Is there a way to breakdown large triple files (any format), so that they can be parsed? I am currently attempting to load a LOD data dump into a local triplestore using python (rdflib).
Also, is there a better (in terms of scalability) alternative to rdflib?

RDangol
  • 179
  • 9
  • 1
    Given an N-Triples file without blank nodes, you could simply split them line-wise. If there are blank nodes in the data, the triple store must keep the blank node identifiers from the document during loading. I don't know how RDFLib behaves in that direction because the scope of a blank node is defined as the document. – UninformedUser Oct 26 '17 at 14:28
  • What means better? There are plenty of triple stores, many of them also with HTTP support for querying. Some of those triple stores provide optimized bulk-loading. But again, I'm not that familiar with RDFLib - maybe it also provides such a feature. – UninformedUser Oct 26 '17 at 14:30
  • @AKSW I mean better in terms of scalability.
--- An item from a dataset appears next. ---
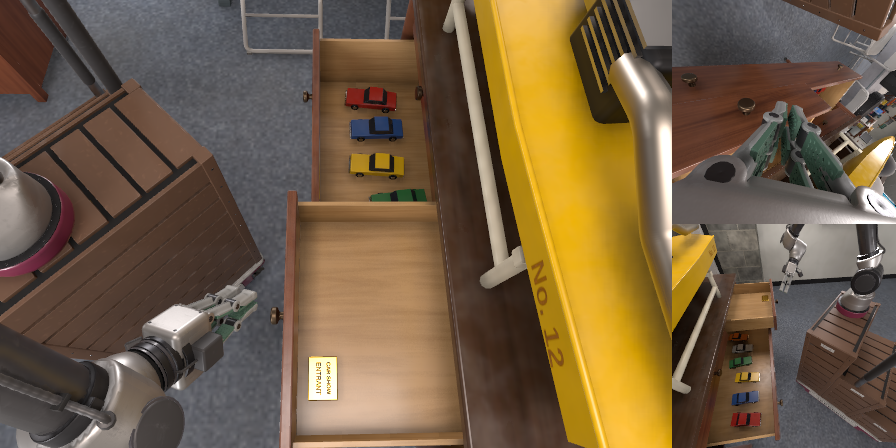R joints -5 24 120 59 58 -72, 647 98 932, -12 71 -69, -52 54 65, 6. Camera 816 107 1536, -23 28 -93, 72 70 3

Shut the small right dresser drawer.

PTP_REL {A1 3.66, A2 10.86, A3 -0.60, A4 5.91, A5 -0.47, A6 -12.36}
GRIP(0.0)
If I were to work with millions of triples what would be a suitable RDF library/framework? – RDangol Oct 26 '17 at 14:55
  • @AKSW what about the files with other formats? – RDangol Oct 27 '17 at 07:17
  • 1
    N-Triples is the most obvious format for splitting as each line denotes a single triple, thus, it can be split easily. Other formats do have to be parsed and probably kept into memory to ensure completeness. E.g. Turtle can span several lines and RDF/XML is even more complicated. IF you want to split, please use N-Triples. – UninformedUser Oct 27 '17 at 08:20
  • RDF4J and Apache Jena are two popular Java-based RDF/SPARQL libraries. Indeed, any such library is limited by the memory it can use. Otherwise, native triple stores can be used indeed – UninformedUser Oct 27 '17 at 08:21
  • @AKSW Thank you. I tried converting the files to N-triple format and then splitting it into smaller files. So far, seems to work. – RDangol Oct 28 '17 at 04:00
  • @RDangol I'm facing a similar issue. Did your N-triple have any blank nodes? Did you find any workaround for that? – Niveditha Karmegam Mar 04 '19 at 11:58

0 Answers0